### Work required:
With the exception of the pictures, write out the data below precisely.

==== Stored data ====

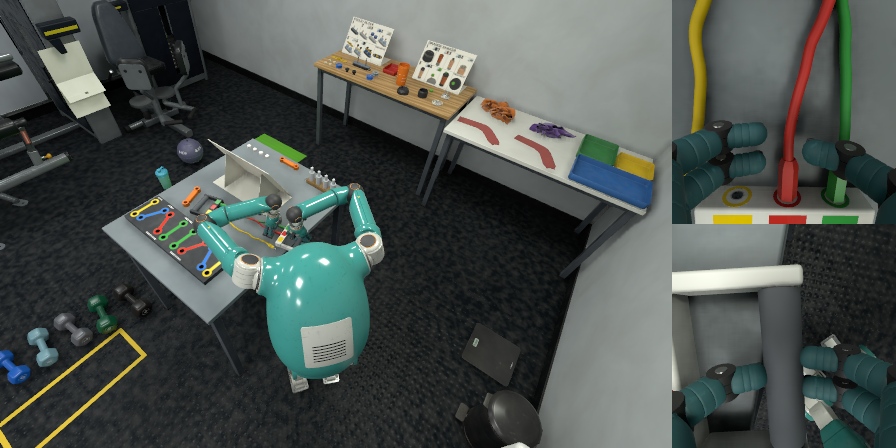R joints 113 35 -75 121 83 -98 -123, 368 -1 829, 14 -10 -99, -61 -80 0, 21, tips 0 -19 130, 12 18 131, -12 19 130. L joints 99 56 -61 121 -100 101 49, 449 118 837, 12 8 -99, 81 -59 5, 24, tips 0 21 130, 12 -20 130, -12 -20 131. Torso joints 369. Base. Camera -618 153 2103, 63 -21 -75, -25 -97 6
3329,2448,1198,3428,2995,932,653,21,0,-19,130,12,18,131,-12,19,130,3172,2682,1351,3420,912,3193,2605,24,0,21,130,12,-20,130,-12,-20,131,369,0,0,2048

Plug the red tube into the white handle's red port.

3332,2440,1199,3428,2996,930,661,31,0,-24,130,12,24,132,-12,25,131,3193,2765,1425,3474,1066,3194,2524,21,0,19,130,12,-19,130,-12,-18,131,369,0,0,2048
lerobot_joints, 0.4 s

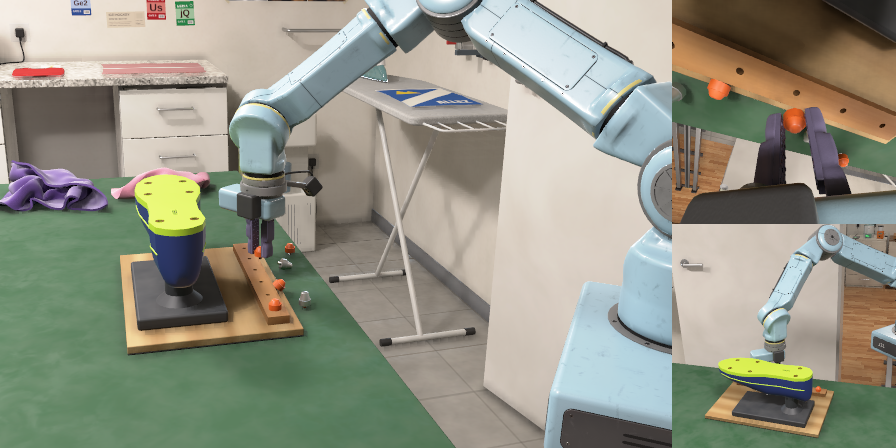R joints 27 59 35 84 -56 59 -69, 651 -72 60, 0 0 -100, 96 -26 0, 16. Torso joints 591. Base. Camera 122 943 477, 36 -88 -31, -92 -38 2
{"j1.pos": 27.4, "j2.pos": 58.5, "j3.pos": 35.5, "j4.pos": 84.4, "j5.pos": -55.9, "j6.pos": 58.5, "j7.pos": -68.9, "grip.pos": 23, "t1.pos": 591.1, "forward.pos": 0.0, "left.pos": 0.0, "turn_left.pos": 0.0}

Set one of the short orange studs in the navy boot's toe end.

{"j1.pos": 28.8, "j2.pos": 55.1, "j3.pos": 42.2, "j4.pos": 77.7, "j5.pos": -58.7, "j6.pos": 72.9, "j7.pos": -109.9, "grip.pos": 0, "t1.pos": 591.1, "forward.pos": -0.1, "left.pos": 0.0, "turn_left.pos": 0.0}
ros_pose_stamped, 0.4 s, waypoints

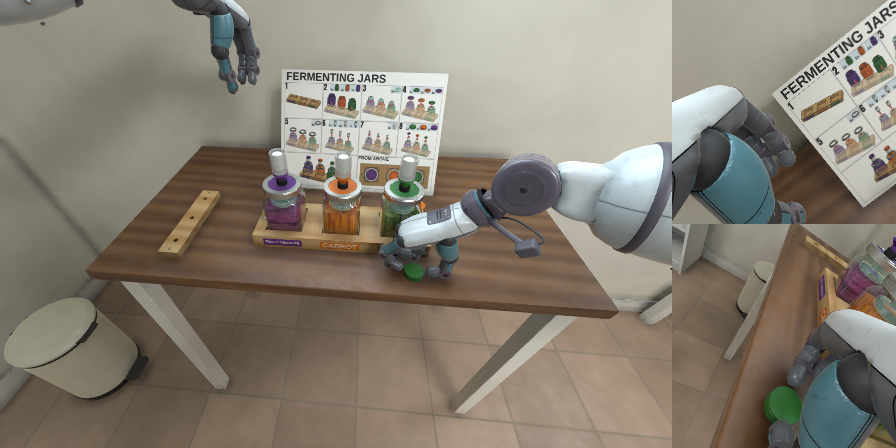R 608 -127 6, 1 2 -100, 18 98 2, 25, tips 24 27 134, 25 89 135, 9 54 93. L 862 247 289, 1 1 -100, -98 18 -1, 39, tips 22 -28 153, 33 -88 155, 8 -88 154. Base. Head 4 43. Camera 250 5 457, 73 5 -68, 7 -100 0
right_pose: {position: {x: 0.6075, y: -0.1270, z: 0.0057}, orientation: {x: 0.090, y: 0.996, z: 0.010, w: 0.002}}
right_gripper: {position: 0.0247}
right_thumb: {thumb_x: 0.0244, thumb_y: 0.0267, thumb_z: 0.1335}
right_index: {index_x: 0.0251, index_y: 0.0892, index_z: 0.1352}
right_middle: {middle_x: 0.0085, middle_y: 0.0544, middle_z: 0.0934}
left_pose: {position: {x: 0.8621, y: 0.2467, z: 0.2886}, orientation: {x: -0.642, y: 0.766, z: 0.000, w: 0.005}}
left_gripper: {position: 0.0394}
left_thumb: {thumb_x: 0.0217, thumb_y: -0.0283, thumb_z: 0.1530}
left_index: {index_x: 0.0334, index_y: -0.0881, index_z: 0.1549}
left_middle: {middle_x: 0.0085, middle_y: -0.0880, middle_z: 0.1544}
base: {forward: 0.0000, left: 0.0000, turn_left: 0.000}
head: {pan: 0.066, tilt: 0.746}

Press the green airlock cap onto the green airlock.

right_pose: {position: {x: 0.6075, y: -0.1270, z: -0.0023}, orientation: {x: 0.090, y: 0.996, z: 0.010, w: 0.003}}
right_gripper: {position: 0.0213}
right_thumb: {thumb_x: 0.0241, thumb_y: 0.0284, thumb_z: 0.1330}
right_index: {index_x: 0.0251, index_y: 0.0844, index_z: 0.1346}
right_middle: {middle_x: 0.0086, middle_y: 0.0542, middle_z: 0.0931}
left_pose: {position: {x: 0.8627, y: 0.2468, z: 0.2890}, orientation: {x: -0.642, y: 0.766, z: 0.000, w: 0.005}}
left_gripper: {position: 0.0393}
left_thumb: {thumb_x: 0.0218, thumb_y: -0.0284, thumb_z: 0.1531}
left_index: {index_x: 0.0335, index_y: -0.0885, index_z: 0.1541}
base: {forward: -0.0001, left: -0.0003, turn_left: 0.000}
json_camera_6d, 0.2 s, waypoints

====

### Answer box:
R joints 113 35 -75 121 83 -98 -123, 368 -1 829, 14 -10 -99, -61 -80 0, 21, tips 0 -19 130, 12 18 131, -12 19 130. L joints 99 56 -61 121 -100 101 49, 449 118 837, 12 8 -99, 81 -59 5, 24, tips 0 21 130, 12 -20 130, -12 -20 131. Torso joints 369. Base. Camera -618 153 2103, 63 -21 -75, -25 -97 6
3329,2448,1198,3428,2995,932,653,21,0,-19,130,12,18,131,-12,19,130,3172,2682,1351,3420,912,3193,2605,24,0,21,130,12,-20,130,-12,-20,131,369,0,0,2048

Plug the red tube into the white handle's red port.

3332,2440,1199,3428,2996,930,661,31,0,-24,130,12,24,132,-12,25,131,3193,2765,1425,3474,1066,3194,2524,21,0,19,130,12,-19,130,-12,-18,131,369,0,0,2048
lerobot_joints, 0.4 s

R joints 27 59 35 84 -56 59 -69, 651 -72 60, 0 0 -100, 96 -26 0, 16. Torso joints 591. Base. Camera 122 943 477, 36 -88 -31, -92 -38 2
{"j1.pos": 27.4, "j2.pos": 58.5, "j3.pos": 35.5, "j4.pos": 84.4, "j5.pos": -55.9, "j6.pos": 58.5, "j7.pos": -68.9, "grip.pos": 23, "t1.pos": 591.1, "forward.pos": 0.0, "left.pos": 0.0, "turn_left.pos": 0.0}

Set one of the short orange studs in the navy boot's toe end.

{"j1.pos": 28.8, "j2.pos": 55.1, "j3.pos": 42.2, "j4.pos": 77.7, "j5.pos": -58.7, "j6.pos": 72.9, "j7.pos": -109.9, "grip.pos": 0, "t1.pos": 591.1, "forward.pos": -0.1, "left.pos": 0.0, "turn_left.pos": 0.0}
ros_pose_stamped, 0.4 s, waypoints

R 608 -127 6, 1 2 -100, 18 98 2, 25, tips 24 27 134, 25 89 135, 9 54 93. L 862 247 289, 1 1 -100, -98 18 -1, 39, tips 22 -28 153, 33 -88 155, 8 -88 154. Base. Head 4 43. Camera 250 5 457, 73 5 -68, 7 -100 0
right_pose: {position: {x: 0.6075, y: -0.1270, z: 0.0057}, orientation: {x: 0.090, y: 0.996, z: 0.010, w: 0.002}}
right_gripper: {position: 0.0247}
right_thumb: {thumb_x: 0.0244, thumb_y: 0.0267, thumb_z: 0.1335}
right_index: {index_x: 0.0251, index_y: 0.0892, index_z: 0.1352}
right_middle: {middle_x: 0.0085, middle_y: 0.0544, middle_z: 0.0934}
left_pose: {position: {x: 0.8621, y: 0.2467, z: 0.2886}, orientation: {x: -0.642, y: 0.766, z: 0.000, w: 0.005}}
left_gripper: {position: 0.0394}
left_thumb: {thumb_x: 0.0217, thumb_y: -0.0283, thumb_z: 0.1530}
left_index: {index_x: 0.0334, index_y: -0.0881, index_z: 0.1549}
left_middle: {middle_x: 0.0085, middle_y: -0.0880, middle_z: 0.1544}
base: {forward: 0.0000, left: 0.0000, turn_left: 0.000}
head: {pan: 0.066, tilt: 0.746}

Press the green airlock cap onto the green airlock.

right_pose: {position: {x: 0.6075, y: -0.1270, z: -0.0023}, orientation: {x: 0.090, y: 0.996, z: 0.010, w: 0.003}}
right_gripper: {position: 0.0213}
right_thumb: {thumb_x: 0.0241, thumb_y: 0.0284, thumb_z: 0.1330}
right_index: {index_x: 0.0251, index_y: 0.0844, index_z: 0.1346}
right_middle: {middle_x: 0.0086, middle_y: 0.0542, middle_z: 0.0931}
left_pose: {position: {x: 0.8627, y: 0.2468, z: 0.2890}, orientation: {x: -0.642, y: 0.766, z: 0.000, w: 0.005}}
left_gripper: {position: 0.0393}
left_thumb: {thumb_x: 0.0218, thumb_y: -0.0284, thumb_z: 0.1531}
left_index: {index_x: 0.0335, index_y: -0.0885, index_z: 0.1541}
base: {forward: -0.0001, left: -0.0003, turn_left: 0.000}
json_camera_6d, 0.2 s, waypoints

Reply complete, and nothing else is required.